Mon, Jun 5, 2017
21st Century Glass-Steagall
During a Senate Banking Committee hearing last Thursday, U.S. Treasury Secretary Mnuchin distanced the Trump Administration from a full reinstatement of Glass-Steagall, saying the Administration would support only a “21st Century” version that separates commercial and investment banking, but not a mandatory breakup of the biggest banks.
This is seen as a watering down of the prior Trump position that was interpreted as favoring a new law that actually separated banking institutions, and not simply the activities in which they engage.
The original Glass-Steagall Act of 1933 separated investment and commercial banking activities.
Mnuchin did not elaborate on which aspects of Glass-Steagall the administration supports as part of the 21st century version.
Treasury Secretary Mnuchin also told the Senate Banking Committee that he is likely to recommend that financial institutions under $10 billion in assets be exempted from certain supervisory requirements under the 2010 Dodd-Frank law.

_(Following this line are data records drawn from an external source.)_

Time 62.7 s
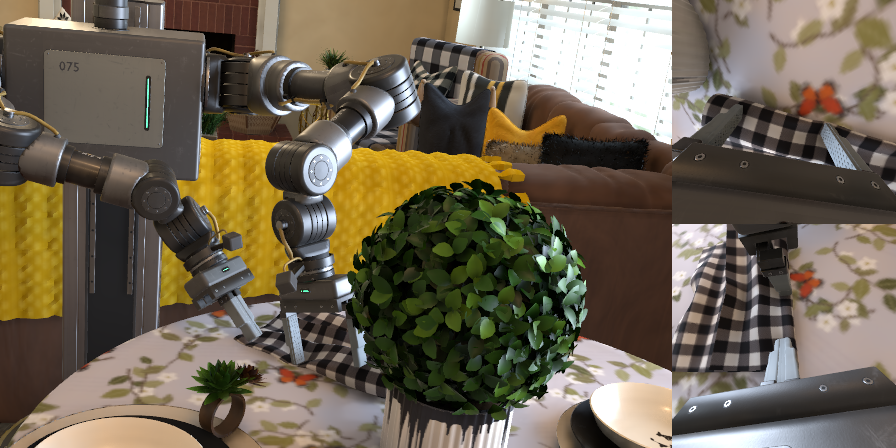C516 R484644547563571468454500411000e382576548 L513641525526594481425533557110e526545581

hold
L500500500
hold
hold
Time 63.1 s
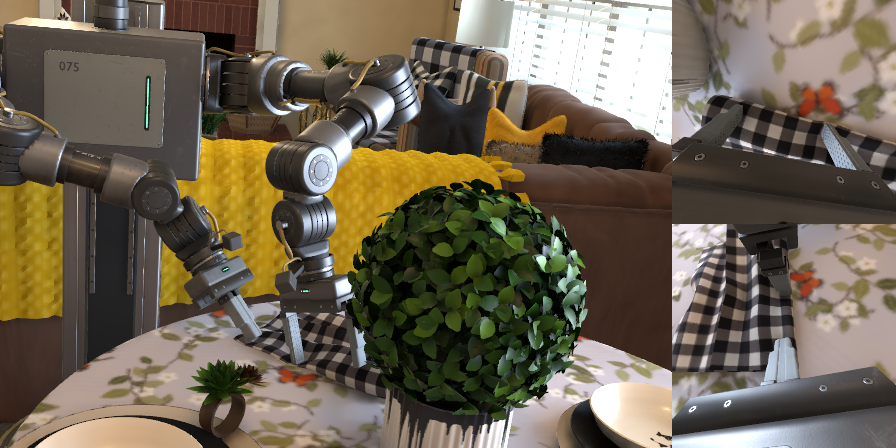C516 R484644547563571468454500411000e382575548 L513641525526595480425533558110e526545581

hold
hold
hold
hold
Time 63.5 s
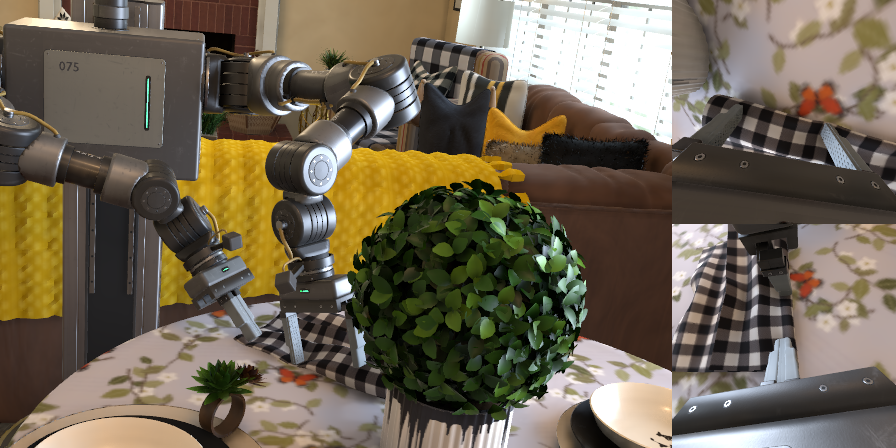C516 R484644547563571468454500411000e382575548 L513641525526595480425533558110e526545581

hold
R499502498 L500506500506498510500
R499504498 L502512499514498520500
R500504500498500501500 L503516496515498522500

Committee staff after the hearing said it was their understanding that Mnuchin would make this recommendation as part of his first regulatory relief report in mid-June. Staff also said that the Secretary would not specify which rules would be included, and suggested that details would be forthcoming in the report.
The Administration issued an Executive Order in January mandating all regulators conduct a top-to-bottom review of their rules, and produce a list of duplicative, burdensome or unnecessary rules within 180 days.